For another thing, federal law requires taxpayers to pay a tax before they can legally challenge it in court, and Obamacare’s purchase mandate does not kick in for another two years.

Plus, Obama and many others in the administration had said ad nauseam that the Obamacare payment is not a tax. You would think that federal officials who are taking money out of people’s pockets should own up to what they are doing.

No such luck. The administration and its lawyers had been reading their Emerson: “Speak what you think now in hard words, and tomorrow speak what tomorrow thinks in hard words again, though it contradict everything you said today.”

That’s nice personal advice from a pep talk about self-reliance. But it leaves something to be desired when applied to a government of laws, and not of men.

It’s one thing for a politician to take logically incoherent positions. It’s quite another for the Supreme Court to do so. Least of all did anyone expect that from Chief Justice Roberts.

One of the chief justice’s law professor defenders called his reasoning “legally incoherent all over the place but strategically brilliant.” Last I checked, we don’t ask our judges to be strategic thinkers. Legal coherence would be just fine, thank you.

Roberts flatly rejected the administration’s arguments that the federal commerce power authorized Congress to enact Obamacare. His passionate defense of limited government and federalism would have made James Madison and Alexander Hamilton proud. Roberts spoke gravely of “the country the Framers of our Constitution envisioned.”

After this solemn description of the Framers’ vision for our country, Roberts turned tail and ran directly in the opposite direction.
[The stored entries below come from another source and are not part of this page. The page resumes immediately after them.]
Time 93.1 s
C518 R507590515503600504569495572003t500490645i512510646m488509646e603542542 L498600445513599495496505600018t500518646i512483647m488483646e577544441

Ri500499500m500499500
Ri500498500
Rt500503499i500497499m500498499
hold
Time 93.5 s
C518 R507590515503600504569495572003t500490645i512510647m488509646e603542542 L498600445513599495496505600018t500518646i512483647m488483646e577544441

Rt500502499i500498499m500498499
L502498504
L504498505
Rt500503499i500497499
Conceding that “the statute reads more naturally as a command to buy insurance than as a tax,” he proceeded to conclude that Obamacare’s purchase mandate is indeed a tax and therefore hunky dory.

“Because the Constitution permits such a tax,” Roberts said, “it is not our role to forbid it, or to pass upon its wisdom or fairness.” In other words: don’t blame me, blame any seven congressmen who could have voted against Obamacare but didn’t.
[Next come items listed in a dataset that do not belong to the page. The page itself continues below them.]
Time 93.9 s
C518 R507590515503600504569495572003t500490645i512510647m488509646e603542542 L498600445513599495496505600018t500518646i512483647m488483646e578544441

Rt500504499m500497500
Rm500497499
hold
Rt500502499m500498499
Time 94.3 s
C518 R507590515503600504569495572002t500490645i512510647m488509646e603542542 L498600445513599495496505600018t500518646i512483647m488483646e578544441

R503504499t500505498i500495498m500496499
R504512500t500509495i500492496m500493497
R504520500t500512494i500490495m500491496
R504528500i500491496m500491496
That’s just the beginning of the incoherence. Remember that federal law prevents any court — even the Supreme Court — from hearing a tax challenge until after a person pays the tax. Yet the individual mandate does not take effect until 2014.
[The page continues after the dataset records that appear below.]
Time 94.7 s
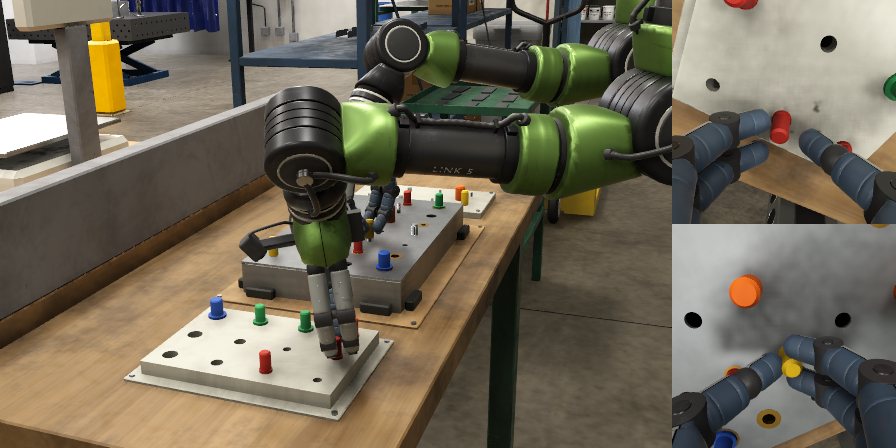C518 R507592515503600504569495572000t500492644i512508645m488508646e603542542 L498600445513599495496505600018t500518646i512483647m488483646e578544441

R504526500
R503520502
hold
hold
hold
So how could the mandate survive as a tax? If the mandate is a tax then the Supreme Court did not even have authority to hear the case.

Roberts decided that the mandate is not — repeat not — a tax under the statute that says people cannot challenge a federal tax law until they have already paid the tax. He concluded that Obamacare does not impose a tax because the statute does not call the mandate a tax.

“Congress,” Roberts said, “chose to describe the ‘shared responsibility payment’ (or individual mandate) imposed on those who forgo health insurance not as a ‘tax,’ but as a ‘penalty.’”

Wait a second. To uphold the mandate as a valid exercise of the taxing power, Roberts had to determine that the payment actually is a tax.

As far as Roberts is concerned, the individual mandate can be whatever it needs to be. When the mandate needs to be a “penalty” to fall outside of the statute that prohibited the Court from hearing a tax case, then it’s not a tax. When the mandate needs to be a “tax” to fall within the federal taxing power, well of course it’s a tax.

The four conservatives denounced Roberts’s magic trick. “That carries verbal wizardry too far,” they said, “deep into the forbidden land of the sophists.”

In April, I described how Justice Harlan Stone — through an inappropriate advisory opinion — gave Franklin Roosevelt’s labor secretary, Frances Perkins, the winning design for structuring Social Security so that the Supreme Court would uphold it.

“You can do anything under the taxing power,” Stone whispered to Perkins at a cocktail party. And yet, as broad as Stone’s claim may sound, it was too modest.

As it turns out, Congress can now do anything, period. It can take over a sixth of the national economy and require all citizens to purchase health insurance.

It doesn’t matter if the president insists that the legislation is not a tax. It doesn’t matter if the statutory text says it’s not a tax.

Even if Congress doesn’t use the taxing power, the Supreme Court will.